Yesterday, I went to London Ontario for a record show with Mel, John and Tim. It was the first time I got to check out the area since I’ve been back in the country and the drive down highway 2 was very beautiful as always. The first thing I noticed was that there are now hundreds of very large wind turbines out in Essex county, and that a lot of farmers now have very large solar panels on their property. 3 years ago, there wasn’t a single wind turbine or solar panel to be seen. Seems like there’s finally some money to be made with alternative energy.
Jennings and the Machine
I admit that I bought into the hype of the whole “Watson” thing and watched Jeopardy tonight. Having watched Game Over: Kasparov and the Machine last year, I couldn’t help being skeptical. One thing that got me was that the jeopardy playing IBM computer receives the questions as text at the time they are revealed to the contestants. The problem here is that even a regular desktop computer can parse and analyze plain text instantly, whereas a regular human takes about 4-5 seconds to read an entire Jeopardy question. This means that Watson is in full processing mode instantly while the human contestants are still reading along with Trebeck. I think the concept is neat, but I think the computer contestant should be forced to use speech recognition, to avoid the very unfair advantage of being able to begin searching for answers before the other contestants have finished reading the first word of the question.
I also think the nature of having to “buzz in” to answer a question means that a computer will always win this reaction game, so the only question the human contestant will be able to answer is one that Watson calculates wrongly or fails to reach a sufficient confidence level on.
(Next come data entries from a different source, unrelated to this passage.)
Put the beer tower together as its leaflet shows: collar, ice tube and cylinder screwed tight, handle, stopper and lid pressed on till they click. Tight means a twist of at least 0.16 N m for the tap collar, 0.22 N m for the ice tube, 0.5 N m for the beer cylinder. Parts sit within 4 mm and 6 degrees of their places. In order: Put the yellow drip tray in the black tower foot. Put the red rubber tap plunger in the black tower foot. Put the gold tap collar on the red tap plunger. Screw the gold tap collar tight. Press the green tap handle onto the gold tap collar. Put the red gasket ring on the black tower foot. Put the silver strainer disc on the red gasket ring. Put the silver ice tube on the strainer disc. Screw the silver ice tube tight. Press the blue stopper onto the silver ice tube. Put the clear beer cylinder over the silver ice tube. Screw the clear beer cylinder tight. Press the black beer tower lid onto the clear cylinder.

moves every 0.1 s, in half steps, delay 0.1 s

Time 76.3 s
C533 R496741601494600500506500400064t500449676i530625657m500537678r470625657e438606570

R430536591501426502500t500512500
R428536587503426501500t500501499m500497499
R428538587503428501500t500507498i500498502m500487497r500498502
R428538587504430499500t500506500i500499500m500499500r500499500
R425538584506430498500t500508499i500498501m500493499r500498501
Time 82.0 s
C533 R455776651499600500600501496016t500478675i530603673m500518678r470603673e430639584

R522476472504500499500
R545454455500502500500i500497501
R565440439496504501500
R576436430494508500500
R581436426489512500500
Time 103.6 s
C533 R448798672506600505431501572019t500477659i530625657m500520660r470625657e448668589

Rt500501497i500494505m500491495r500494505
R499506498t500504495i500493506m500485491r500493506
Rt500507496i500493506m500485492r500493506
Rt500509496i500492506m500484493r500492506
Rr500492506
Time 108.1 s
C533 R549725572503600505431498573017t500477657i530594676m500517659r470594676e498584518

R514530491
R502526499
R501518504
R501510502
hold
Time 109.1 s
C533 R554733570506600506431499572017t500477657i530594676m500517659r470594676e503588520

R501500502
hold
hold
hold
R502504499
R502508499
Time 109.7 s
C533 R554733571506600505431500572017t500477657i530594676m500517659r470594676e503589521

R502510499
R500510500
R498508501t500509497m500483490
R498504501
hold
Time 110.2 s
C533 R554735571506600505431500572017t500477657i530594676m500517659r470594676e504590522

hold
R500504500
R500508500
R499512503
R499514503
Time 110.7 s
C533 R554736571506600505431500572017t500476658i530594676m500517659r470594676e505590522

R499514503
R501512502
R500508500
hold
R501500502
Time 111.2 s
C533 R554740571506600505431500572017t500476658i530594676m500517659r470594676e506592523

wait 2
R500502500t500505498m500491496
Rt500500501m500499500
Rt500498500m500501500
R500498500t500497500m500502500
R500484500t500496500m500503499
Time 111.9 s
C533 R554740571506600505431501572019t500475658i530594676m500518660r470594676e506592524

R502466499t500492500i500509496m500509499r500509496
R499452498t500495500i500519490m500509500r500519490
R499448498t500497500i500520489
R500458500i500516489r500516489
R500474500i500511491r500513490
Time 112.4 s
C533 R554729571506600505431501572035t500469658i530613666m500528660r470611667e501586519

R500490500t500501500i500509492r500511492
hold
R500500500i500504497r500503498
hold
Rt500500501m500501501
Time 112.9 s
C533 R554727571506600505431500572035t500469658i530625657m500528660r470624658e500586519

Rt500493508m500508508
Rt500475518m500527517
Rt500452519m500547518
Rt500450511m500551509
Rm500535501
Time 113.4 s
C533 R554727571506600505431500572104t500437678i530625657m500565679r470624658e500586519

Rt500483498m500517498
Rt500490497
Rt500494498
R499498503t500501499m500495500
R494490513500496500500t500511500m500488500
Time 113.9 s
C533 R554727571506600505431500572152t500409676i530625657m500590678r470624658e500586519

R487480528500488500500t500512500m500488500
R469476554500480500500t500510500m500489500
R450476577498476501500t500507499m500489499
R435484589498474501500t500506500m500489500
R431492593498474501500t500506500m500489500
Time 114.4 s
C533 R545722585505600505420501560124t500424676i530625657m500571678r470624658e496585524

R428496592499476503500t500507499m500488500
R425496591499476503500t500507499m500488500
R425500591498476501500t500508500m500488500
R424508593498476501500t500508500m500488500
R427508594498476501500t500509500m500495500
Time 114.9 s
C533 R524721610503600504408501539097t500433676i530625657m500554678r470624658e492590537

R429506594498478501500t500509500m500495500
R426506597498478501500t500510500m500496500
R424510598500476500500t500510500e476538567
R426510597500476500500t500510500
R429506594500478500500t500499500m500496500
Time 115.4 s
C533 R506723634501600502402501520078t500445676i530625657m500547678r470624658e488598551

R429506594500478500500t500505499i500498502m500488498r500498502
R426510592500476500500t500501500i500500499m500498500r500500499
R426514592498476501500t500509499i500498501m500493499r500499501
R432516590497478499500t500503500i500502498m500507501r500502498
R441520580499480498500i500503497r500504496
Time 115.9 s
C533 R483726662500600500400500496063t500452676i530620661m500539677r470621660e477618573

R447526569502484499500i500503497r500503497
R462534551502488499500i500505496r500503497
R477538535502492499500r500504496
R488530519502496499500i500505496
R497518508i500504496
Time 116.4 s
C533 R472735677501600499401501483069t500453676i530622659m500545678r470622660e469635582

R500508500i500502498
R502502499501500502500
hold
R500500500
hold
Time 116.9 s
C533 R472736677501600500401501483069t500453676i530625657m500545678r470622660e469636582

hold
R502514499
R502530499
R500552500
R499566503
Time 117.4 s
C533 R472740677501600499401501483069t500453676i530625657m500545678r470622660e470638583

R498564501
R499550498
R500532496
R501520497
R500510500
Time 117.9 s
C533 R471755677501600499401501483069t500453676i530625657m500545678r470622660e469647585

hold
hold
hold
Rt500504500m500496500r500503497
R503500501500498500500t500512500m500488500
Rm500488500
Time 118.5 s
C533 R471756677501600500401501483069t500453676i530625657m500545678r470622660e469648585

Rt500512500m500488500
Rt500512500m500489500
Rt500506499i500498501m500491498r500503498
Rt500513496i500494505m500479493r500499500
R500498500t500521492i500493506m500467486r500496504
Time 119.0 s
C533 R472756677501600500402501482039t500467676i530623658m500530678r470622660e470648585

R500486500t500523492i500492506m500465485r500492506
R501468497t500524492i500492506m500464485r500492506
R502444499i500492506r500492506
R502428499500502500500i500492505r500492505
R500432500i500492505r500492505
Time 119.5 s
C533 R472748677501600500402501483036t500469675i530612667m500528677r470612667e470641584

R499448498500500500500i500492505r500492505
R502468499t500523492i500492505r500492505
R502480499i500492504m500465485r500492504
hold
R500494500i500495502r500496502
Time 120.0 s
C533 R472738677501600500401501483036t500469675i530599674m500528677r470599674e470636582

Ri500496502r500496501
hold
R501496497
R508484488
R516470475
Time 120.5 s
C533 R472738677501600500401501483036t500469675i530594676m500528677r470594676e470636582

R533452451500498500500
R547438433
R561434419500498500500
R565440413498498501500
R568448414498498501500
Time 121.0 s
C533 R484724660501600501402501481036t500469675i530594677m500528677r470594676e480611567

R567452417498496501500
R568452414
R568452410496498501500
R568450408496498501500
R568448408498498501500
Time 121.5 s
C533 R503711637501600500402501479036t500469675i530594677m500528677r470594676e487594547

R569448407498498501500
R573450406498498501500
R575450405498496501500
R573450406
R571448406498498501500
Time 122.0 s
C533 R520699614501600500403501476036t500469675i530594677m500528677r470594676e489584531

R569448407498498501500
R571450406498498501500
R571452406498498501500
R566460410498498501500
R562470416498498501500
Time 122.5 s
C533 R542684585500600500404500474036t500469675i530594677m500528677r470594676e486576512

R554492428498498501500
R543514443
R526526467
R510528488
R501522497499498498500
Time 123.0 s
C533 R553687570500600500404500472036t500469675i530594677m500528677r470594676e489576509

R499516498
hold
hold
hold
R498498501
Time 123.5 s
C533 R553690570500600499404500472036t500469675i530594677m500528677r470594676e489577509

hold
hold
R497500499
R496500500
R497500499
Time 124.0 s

Regardless, it’s pretty obvious that the whole thing is functioning as a paid advertisement for IBM. It was at least nice to see IBM tweak Watson after the first commercial break to be less dominating and I expect them to keep the game close. I’m also expecting IBM to be using this to soon launch some sort of “Powered by Watson technology” free-text query answering service. Either way, it seems like the 2002 remake of The Time Machine might have gotten it right with the Holographic librarian at the New York Library. Depressing.